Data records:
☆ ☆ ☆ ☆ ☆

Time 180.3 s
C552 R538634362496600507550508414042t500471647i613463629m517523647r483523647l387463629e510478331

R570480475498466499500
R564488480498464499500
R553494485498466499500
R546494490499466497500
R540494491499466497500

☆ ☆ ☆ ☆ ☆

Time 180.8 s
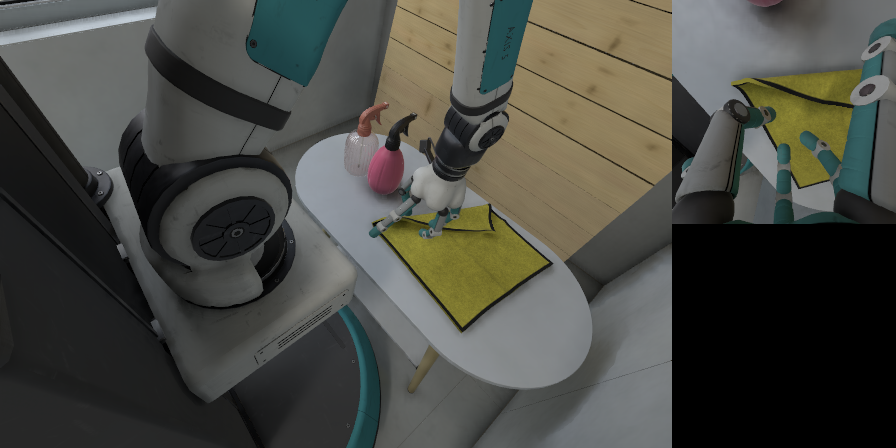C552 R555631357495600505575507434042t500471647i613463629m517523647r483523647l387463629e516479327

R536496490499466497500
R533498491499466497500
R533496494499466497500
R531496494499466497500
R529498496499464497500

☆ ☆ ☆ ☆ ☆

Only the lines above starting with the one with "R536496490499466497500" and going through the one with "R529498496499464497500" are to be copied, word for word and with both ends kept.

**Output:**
R536496490499466497500
R533498491499466497500
R533496494499466497500
R531496494499466497500
R529498496499464497500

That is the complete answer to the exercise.